Monday, 2 July 2012

Press Complaints Commission: Right Back Where We Started From

'The number of warnings issued about the behaviour of newspaper journalists harassing and intruding into the privacy of celebrities and members of the public is creeping back to the levels before the Milly Dowler phone hacking scandal erupted.
'Complaints judged serious enough to be taken up by the Press Complaints Commission had fallen dramatically in the second half of last year after the Leveson inquiry was set up in July...

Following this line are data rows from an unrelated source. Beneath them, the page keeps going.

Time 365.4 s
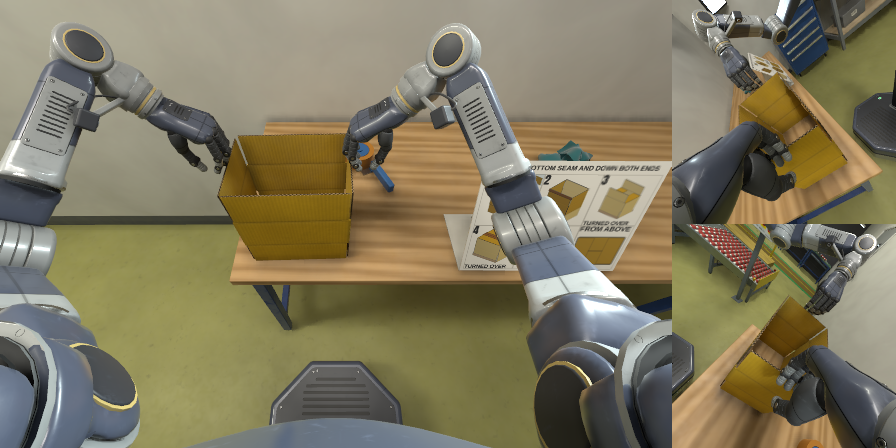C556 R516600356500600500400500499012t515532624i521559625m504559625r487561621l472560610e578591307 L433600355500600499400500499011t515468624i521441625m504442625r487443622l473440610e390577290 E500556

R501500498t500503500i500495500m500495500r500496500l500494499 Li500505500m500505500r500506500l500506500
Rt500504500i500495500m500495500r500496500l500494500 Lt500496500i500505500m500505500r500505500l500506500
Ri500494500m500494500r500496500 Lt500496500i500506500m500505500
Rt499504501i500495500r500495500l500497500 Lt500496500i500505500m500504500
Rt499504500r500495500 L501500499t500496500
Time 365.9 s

'Media legal expert Jonathan Coad also said those cases which resulted in formal letters from the commission were only "a small proportion of the problem".

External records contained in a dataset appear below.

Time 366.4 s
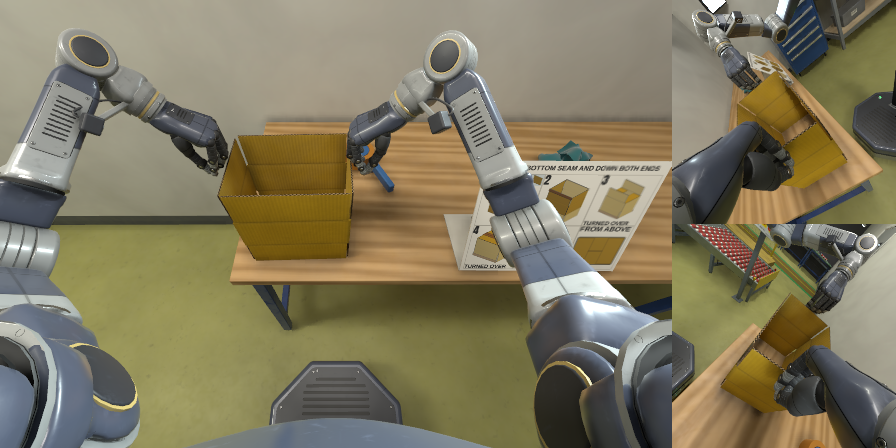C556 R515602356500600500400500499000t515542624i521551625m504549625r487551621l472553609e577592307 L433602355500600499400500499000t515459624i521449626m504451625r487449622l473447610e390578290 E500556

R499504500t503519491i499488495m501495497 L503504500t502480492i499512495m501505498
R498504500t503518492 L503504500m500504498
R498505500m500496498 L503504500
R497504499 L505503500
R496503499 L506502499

'Coad, a partner at Lewis Silkin solicitors, said among the other cases he has dealt with were a journalist who tried to interview a child with special needs through the letterbox of his home about his parents' marriage; a celebrity whose neighbours were offered £500 cash if they would sign a witness statement saying she was a bad mother; and a TV star who after being told a story about him being gay would be published tried to kill himself – a story which was leaked apparently by somebody in the ambulance ringing a newspaper with the tipoff.
"From inside red-top [tabloid newspaper] land, initially they did feel the sap taken out of them by Leveson, and their behaviour was consciously improved," said Coad. "[However] my feeling and anecdotal experience is the initial effect has passed."

Media Guardian
Is this the TV star's suicide bid they mean?